Currently we’re looking at providing a facility for injecting new kinds of types into MongoDB, looking at it on the road map. The challenge in this is not so much the [Indiscernable 56:03] if you will, just the bytes serial or the bits serialization of these types. It’s the way they work with the predicate and the aggregation engine. At the end of the day you want all your types to have some sort of a reasonable ability to deal with beyond just equals and not equals, to be able to greater than and less than and all sorts of things. You need sometimes ways to promote or demote from one type to the next.

This is a little more obvious for example, like the big decimal to double to integer realm, but the same extends to other types as well. And I guess we’ve got time for one more question. Which is… okay that’s a long question. All right, well I’m going to go for the shorter question because we’re just about coming up on the top of the hour and that is ”In MongoDB can you store byte array data?” And the answer is yes. Byte bracket, bracket is absolutely a supported type used very popularly in a lot of our use cases to store both what I consider to be unstructured data, and ironically PDFs and the Microsoft Word documents or anything.
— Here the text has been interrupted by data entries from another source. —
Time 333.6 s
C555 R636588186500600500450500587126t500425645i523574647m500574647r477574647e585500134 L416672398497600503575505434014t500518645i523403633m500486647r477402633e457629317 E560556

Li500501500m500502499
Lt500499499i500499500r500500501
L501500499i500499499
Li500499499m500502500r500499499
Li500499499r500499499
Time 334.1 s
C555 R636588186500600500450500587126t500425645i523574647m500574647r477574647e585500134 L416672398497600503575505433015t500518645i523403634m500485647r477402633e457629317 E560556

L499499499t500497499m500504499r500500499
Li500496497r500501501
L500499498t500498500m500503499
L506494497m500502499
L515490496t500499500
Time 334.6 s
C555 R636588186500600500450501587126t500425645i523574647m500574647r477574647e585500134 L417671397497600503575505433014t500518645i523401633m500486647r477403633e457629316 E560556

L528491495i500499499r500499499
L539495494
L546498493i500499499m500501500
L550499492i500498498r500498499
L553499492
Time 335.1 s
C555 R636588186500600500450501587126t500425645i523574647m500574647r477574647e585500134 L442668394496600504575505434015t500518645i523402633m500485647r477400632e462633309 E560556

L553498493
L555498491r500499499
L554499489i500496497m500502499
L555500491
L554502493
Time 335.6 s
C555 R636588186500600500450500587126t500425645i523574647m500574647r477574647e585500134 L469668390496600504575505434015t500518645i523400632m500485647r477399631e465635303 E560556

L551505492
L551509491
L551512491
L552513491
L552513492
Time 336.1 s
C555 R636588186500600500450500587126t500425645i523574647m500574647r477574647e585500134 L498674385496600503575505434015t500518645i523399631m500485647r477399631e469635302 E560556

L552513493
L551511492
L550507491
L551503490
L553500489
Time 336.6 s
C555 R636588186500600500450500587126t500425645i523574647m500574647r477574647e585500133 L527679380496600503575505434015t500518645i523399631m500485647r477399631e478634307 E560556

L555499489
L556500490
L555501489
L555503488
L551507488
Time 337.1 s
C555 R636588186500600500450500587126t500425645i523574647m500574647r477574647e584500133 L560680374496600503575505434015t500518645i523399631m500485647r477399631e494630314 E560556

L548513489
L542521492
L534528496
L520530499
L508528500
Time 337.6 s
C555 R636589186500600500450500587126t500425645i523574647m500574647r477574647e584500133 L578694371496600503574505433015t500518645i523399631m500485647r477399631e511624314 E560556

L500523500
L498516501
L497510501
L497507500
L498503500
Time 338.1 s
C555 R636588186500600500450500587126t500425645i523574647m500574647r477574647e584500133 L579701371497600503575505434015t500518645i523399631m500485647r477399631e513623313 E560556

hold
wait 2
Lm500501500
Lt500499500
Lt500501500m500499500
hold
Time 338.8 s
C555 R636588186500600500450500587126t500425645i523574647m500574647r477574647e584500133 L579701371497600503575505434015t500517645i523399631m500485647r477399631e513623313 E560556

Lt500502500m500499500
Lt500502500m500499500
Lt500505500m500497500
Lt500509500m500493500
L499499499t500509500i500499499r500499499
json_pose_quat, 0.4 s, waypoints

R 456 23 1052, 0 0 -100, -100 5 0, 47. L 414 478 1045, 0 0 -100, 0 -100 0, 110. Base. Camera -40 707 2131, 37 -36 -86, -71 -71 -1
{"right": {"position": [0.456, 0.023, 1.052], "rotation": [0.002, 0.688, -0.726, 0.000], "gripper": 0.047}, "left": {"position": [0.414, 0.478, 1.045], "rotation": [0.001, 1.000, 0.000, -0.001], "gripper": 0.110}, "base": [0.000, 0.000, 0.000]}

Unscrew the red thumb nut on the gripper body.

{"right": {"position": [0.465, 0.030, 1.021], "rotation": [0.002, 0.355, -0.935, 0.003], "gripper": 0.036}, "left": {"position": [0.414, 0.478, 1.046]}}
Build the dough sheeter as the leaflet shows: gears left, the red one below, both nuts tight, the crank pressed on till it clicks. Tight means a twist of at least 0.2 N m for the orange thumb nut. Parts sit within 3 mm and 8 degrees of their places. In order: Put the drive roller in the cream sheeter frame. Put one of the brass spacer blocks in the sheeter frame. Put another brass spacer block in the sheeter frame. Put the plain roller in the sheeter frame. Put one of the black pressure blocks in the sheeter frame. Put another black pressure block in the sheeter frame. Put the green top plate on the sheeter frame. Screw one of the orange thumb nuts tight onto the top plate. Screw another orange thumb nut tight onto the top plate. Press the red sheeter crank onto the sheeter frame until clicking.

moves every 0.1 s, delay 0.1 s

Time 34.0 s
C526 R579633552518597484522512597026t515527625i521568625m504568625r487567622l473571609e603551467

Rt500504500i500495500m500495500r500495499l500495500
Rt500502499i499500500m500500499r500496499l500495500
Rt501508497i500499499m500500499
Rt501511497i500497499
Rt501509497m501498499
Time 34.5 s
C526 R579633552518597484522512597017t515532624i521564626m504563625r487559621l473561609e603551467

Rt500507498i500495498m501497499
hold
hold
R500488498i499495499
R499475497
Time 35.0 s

Images, videos, whatever you like in byte array, and then using as its peers other kinds of rich shapes and structures to define the meta data around it. Which you can then index and then you can bring the byte array into your application. All right with that we’re really coming up on the top of the hour. So with that I’ll close by saying thank you very much for your attendance today and for the good questions. If you have any further questions you can e-mail me at the address you see there, or you can reach out to somebody else at MongoDB.

I hope the material you’ve seen here today has provided a little bit of insight and maybe jogged your thoughts on what it means to move from your traditional world into MongoDB and how it’s really less scary. And I think a lot more capable than you might have otherwise envisioned. And so with that be well, code well and thank you very much.